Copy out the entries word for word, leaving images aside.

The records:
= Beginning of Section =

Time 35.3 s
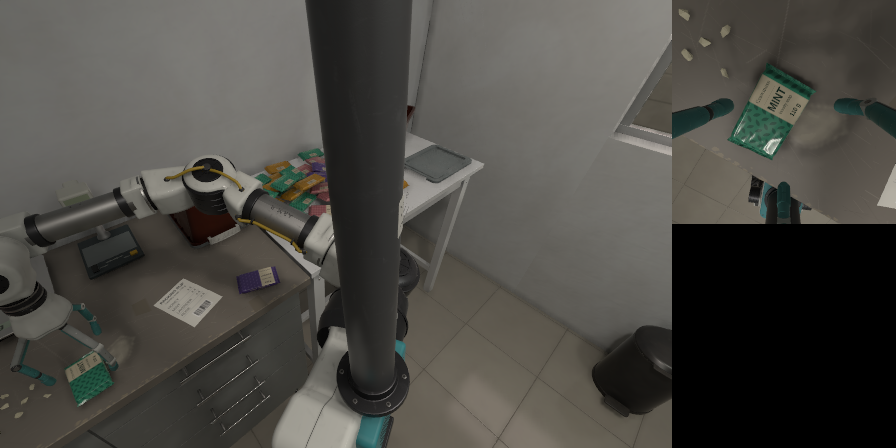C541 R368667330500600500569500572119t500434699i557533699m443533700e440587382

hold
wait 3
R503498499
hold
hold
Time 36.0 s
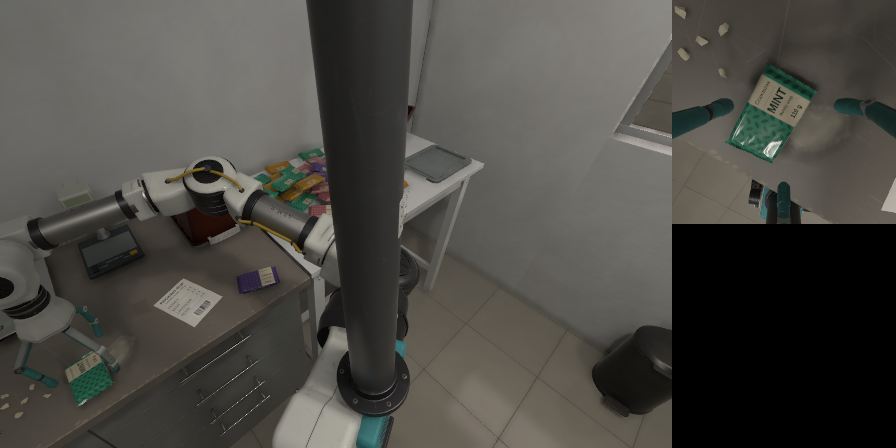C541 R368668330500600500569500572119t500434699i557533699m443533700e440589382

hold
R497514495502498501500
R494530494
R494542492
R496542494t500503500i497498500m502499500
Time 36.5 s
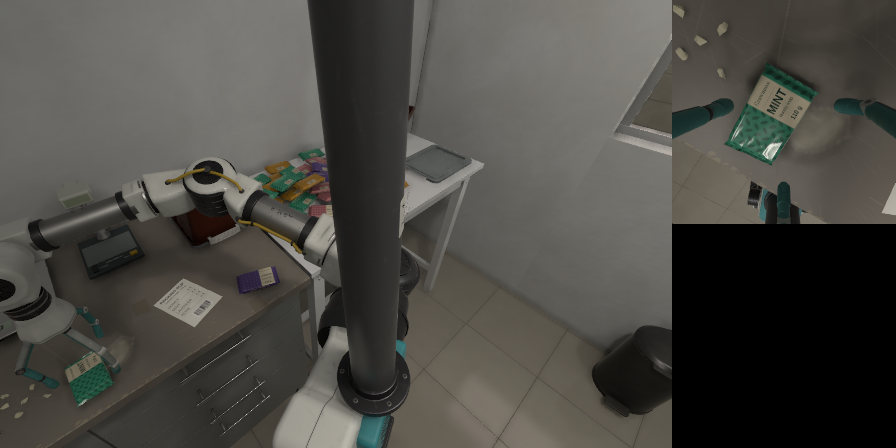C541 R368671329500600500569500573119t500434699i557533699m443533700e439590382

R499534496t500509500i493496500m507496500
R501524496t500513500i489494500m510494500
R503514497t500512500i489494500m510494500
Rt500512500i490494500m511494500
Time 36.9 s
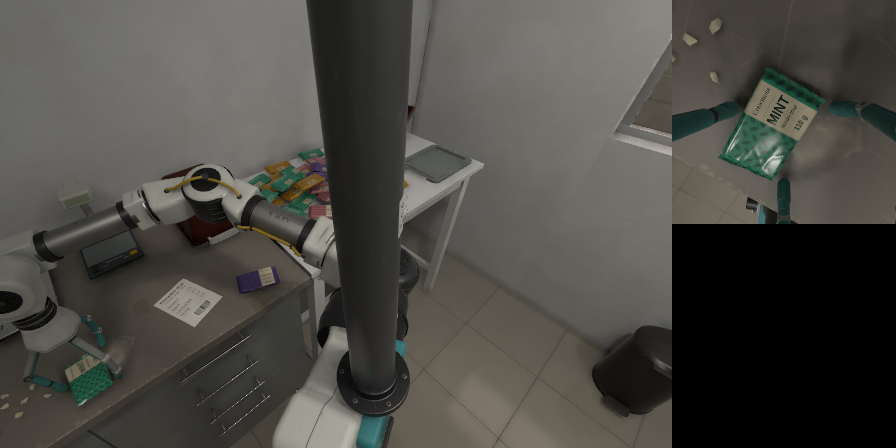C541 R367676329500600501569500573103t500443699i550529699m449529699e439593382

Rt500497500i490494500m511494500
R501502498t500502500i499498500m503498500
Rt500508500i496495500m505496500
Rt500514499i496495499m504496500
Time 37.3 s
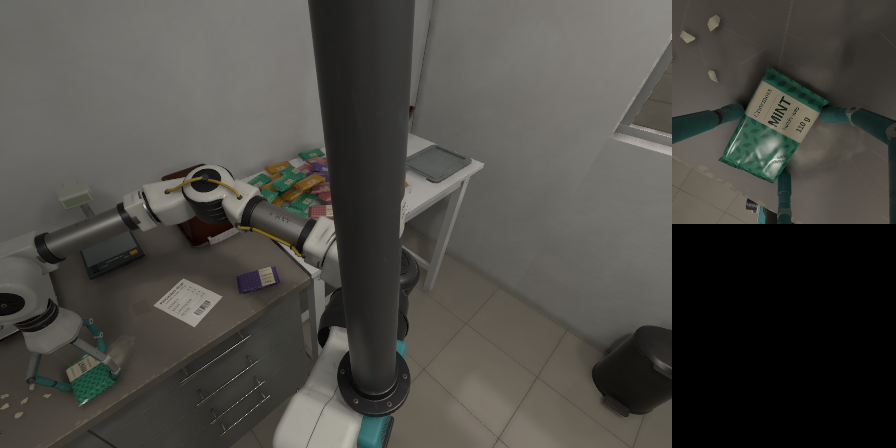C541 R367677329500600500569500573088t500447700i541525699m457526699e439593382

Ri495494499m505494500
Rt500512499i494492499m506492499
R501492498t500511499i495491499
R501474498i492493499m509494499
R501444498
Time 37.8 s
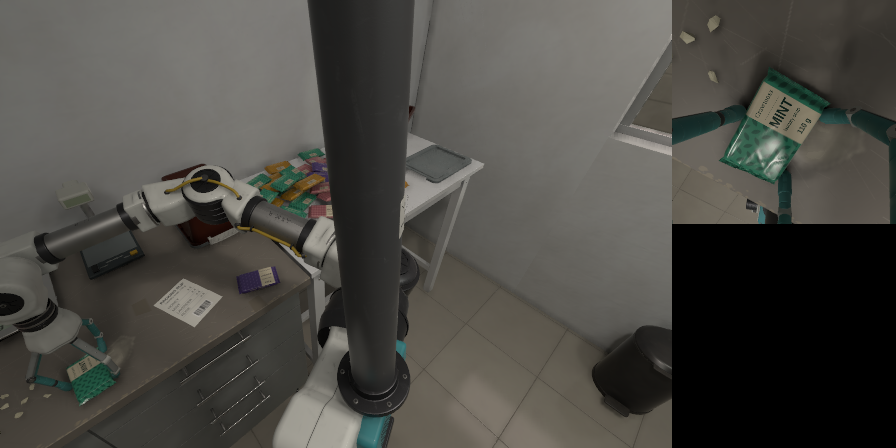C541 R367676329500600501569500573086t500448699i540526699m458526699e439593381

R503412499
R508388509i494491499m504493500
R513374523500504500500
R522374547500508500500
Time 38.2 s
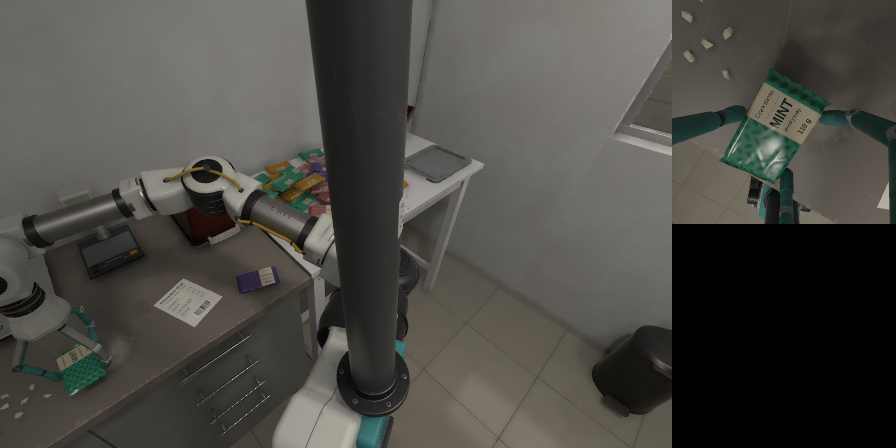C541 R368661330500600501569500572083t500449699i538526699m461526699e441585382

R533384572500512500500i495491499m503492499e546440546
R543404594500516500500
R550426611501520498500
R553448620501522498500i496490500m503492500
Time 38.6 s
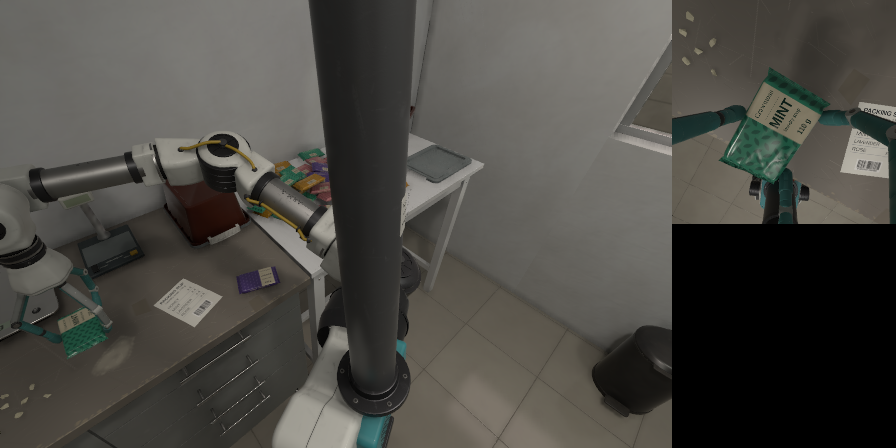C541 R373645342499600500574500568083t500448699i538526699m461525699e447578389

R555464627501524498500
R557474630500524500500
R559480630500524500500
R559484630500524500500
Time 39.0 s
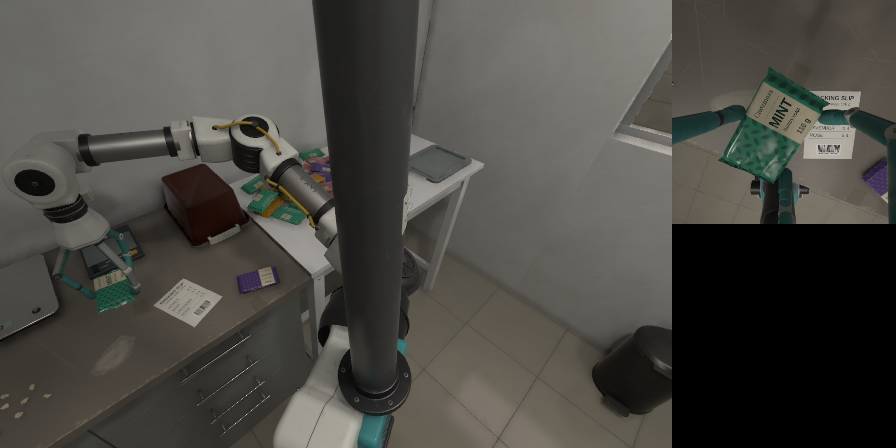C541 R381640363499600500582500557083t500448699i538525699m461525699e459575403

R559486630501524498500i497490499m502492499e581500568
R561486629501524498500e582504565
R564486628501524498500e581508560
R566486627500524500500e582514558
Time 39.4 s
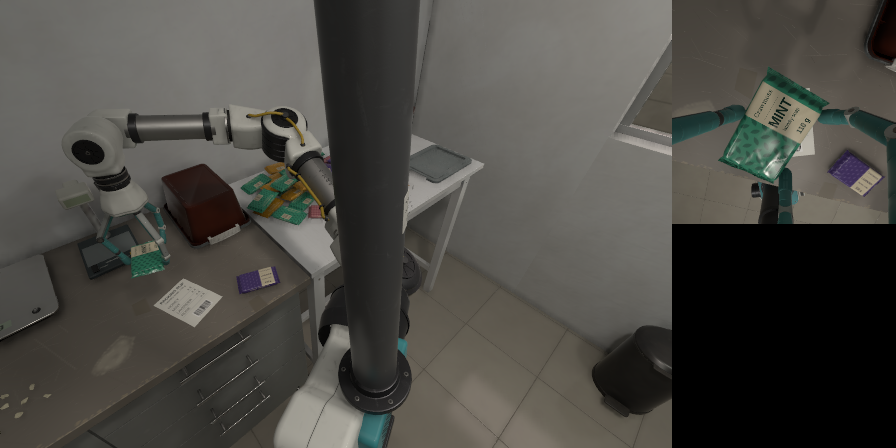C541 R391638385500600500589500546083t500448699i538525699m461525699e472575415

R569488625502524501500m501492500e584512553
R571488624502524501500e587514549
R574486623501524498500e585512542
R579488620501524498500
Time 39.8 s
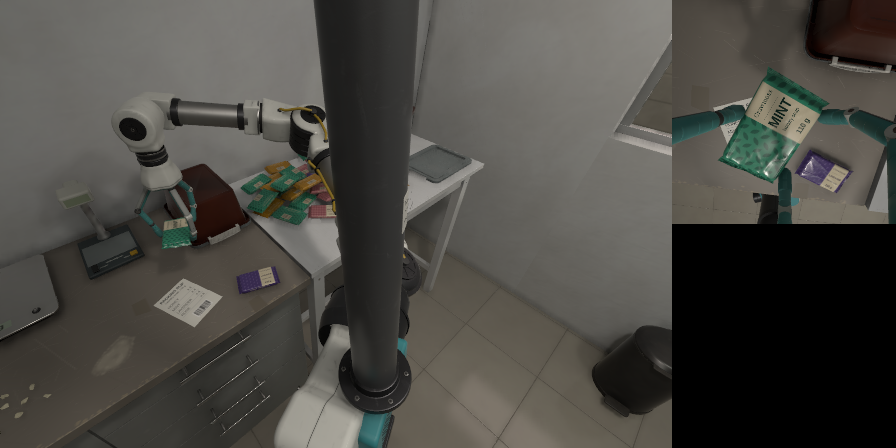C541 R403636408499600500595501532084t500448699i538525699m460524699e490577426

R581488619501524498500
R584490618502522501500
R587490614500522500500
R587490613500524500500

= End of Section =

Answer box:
Time 35.3 s
C541 R368667330500600500569500572119t500434699i557533699m443533700e440587382

hold
wait 3
R503498499
hold
hold
Time 36.0 s
C541 R368668330500600500569500572119t500434699i557533699m443533700e440589382

hold
R497514495502498501500
R494530494
R494542492
R496542494t500503500i497498500m502499500
Time 36.5 s
C541 R368671329500600500569500573119t500434699i557533699m443533700e439590382

R499534496t500509500i493496500m507496500
R501524496t500513500i489494500m510494500
R503514497t500512500i489494500m510494500
Rt500512500i490494500m511494500
Time 36.9 s
C541 R367676329500600501569500573103t500443699i550529699m449529699e439593382

Rt500497500i490494500m511494500
R501502498t500502500i499498500m503498500
Rt500508500i496495500m505496500
Rt500514499i496495499m504496500
Time 37.3 s
C541 R367677329500600500569500573088t500447700i541525699m457526699e439593382

Ri495494499m505494500
Rt500512499i494492499m506492499
R501492498t500511499i495491499
R501474498i492493499m509494499
R501444498
Time 37.8 s
C541 R367676329500600501569500573086t500448699i540526699m458526699e439593381

R503412499
R508388509i494491499m504493500
R513374523500504500500
R522374547500508500500
Time 38.2 s
C541 R368661330500600501569500572083t500449699i538526699m461526699e441585382

R533384572500512500500i495491499m503492499e546440546
R543404594500516500500
R550426611501520498500
R553448620501522498500i496490500m503492500
Time 38.6 s
C541 R373645342499600500574500568083t500448699i538526699m461525699e447578389

R555464627501524498500
R557474630500524500500
R559480630500524500500
R559484630500524500500
Time 39.0 s
C541 R381640363499600500582500557083t500448699i538525699m461525699e459575403

R559486630501524498500i497490499m502492499e581500568
R561486629501524498500e582504565
R564486628501524498500e581508560
R566486627500524500500e582514558
Time 39.4 s
C541 R391638385500600500589500546083t500448699i538525699m461525699e472575415

R569488625502524501500m501492500e584512553
R571488624502524501500e587514549
R574486623501524498500e585512542
R579488620501524498500
Time 39.8 s
C541 R403636408499600500595501532084t500448699i538525699m460524699e490577426

R581488619501524498500
R584490618502522501500
R587490614500522500500
R587490613500524500500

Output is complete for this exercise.